A nationalist media watchdog group has issued a call to rabbis to permit the hiring of professional cameramen to document attacks and provocations by Arabs and leftists that occur on the Jewish Sabbath.
Chanie Luz, director of Tadmit, has penned an article on the Srugim website in which she argued that the latest confrontation at Yitzhar showed that Israeli media cannot be relied upon to give an objective account of incidents such as these.
The incident ended with a Jew firing his weapon at an Arab, and it was this part of the event that was covered by the media, which used a video shot and edited by the pro-terrorist B'Tselem organization.
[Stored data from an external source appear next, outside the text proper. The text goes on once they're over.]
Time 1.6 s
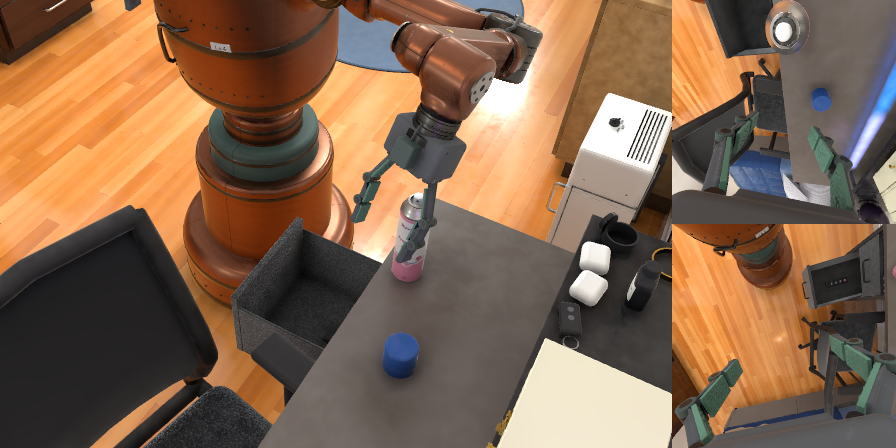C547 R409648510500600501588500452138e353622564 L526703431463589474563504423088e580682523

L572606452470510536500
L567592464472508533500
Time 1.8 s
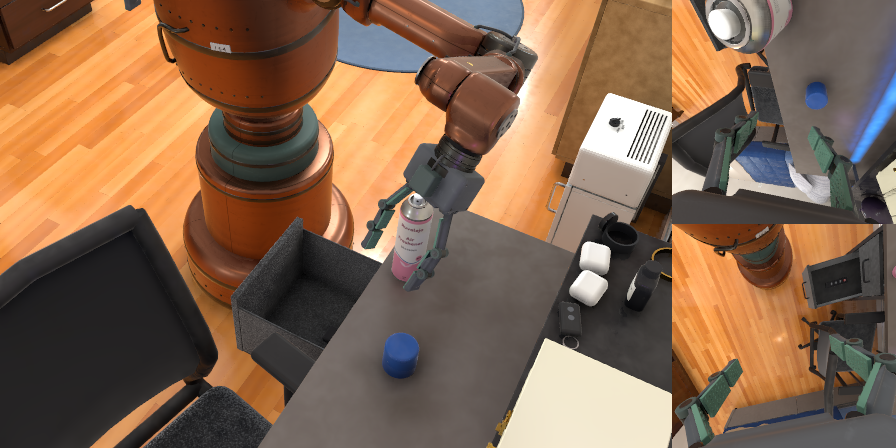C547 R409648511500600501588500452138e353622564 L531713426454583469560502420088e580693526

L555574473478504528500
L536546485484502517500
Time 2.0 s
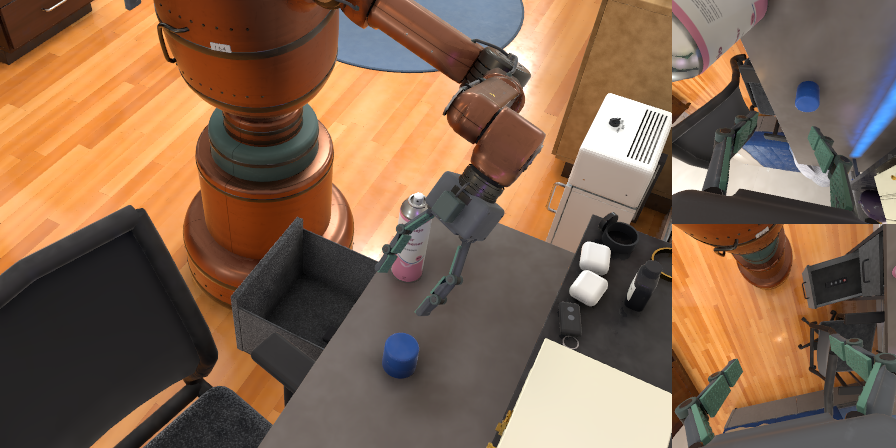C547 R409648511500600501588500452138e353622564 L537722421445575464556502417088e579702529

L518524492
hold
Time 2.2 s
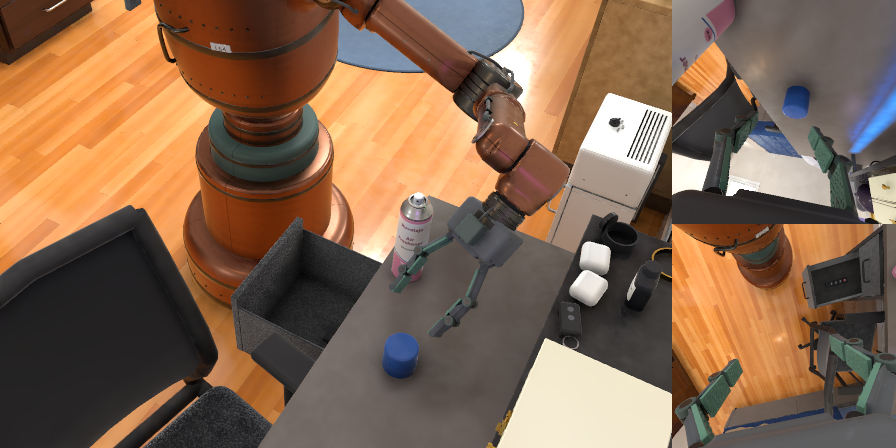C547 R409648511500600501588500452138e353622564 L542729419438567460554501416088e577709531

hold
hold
However, that bullet was only fired after dozens of incited Arabs hurled rocks at Jews who were hiking to the local spring, and set fields ablaze in the hope that the fire would consume Yitzhar. The media downplayed or ignored the Arab attack and played up the Jewish response to a life-threatening situation.
Luz writes that the incident reminded her of another terror attack in 2008, in which a terrorist stabbed a nine-year-old boy in Yitzhar on a Sabbath. Israeli media played up video showing the response by men from Yitzhar, who went on a rampage in the attacker's village, but covered up the terrorist attack that provoked it.
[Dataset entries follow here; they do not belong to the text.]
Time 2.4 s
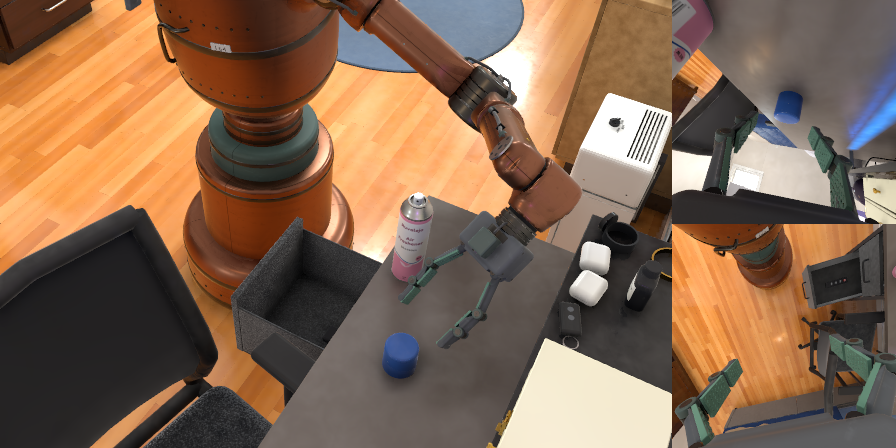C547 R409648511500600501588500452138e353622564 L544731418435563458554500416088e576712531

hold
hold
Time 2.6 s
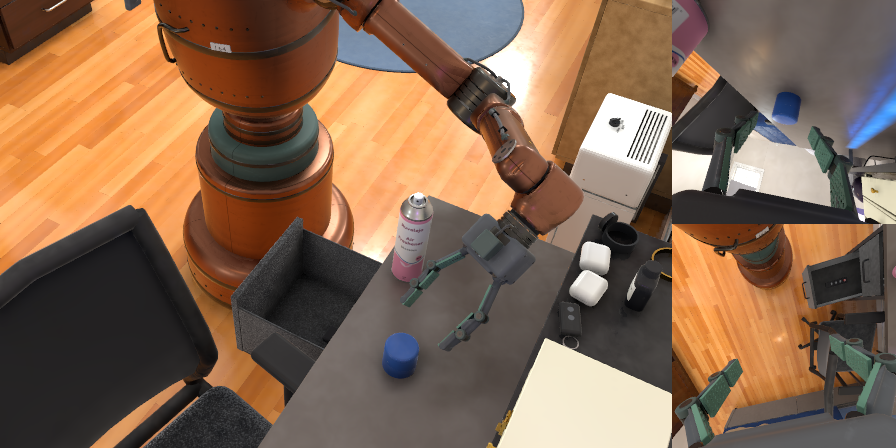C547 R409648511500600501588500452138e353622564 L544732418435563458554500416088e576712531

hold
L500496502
"The Arabs document these events, but the Jews hardly do so," contends Luz. "The latest event, too, occurred on Shabbat, and the result in the media is that B'Tselem gets the entire stage on Shabbat, while after Shabbat there is no Jewish video material that can be disseminated."
The edited materials are used to besmirch the IDF, the Jews of Judea and Samaria, and Jews in general, she notes. This libel creates anti-Semitism and places the IDF on the defensive as well. As a result, people lose their lives: the IDF is hamstrung, soldiers cannot effectively protect their own lives and those of Jewish residents against Arab attacks, and Jewish residents cannot defend themselves -- all because of legal limitations placed on them as a result of media disinformation that portrays them as the attackers.
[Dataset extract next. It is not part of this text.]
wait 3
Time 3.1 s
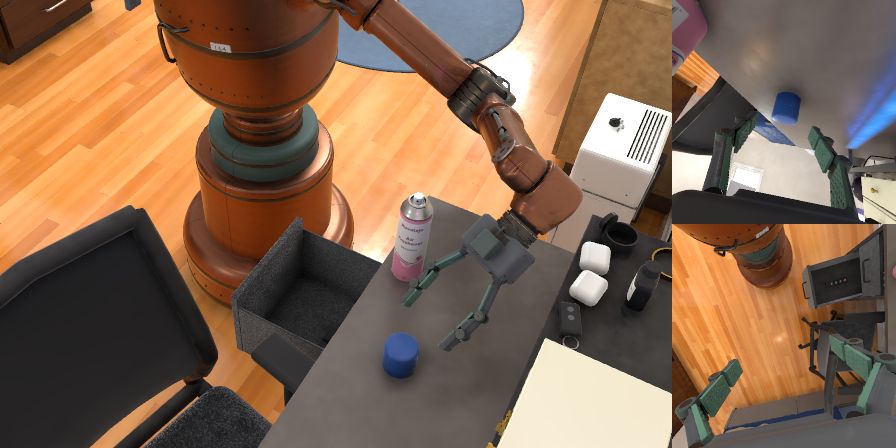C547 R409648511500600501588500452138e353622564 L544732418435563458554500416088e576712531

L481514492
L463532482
While Luz does not say this outright, it is clear she is hinting that this places the matter in the field of "pikuach nefesh" -- the saving of lives, for which it is permitted to break Sabbath prohibitions.
Luz notes that the rabbi of Maon, Rav Danny Stiskin, gave permission several years ago for the Judean community's security men to videotape incidents that take place on Shabbat. He did so after a series of attacks by leftists and Arabs, which were videotaped by the Arabs and edited to make the Jews look like the attackers.
She says this is not enough, and asks leading rabbis to allow professional documentation of Arab and leftist attacks on Shabbat throughout Judea and Samaria.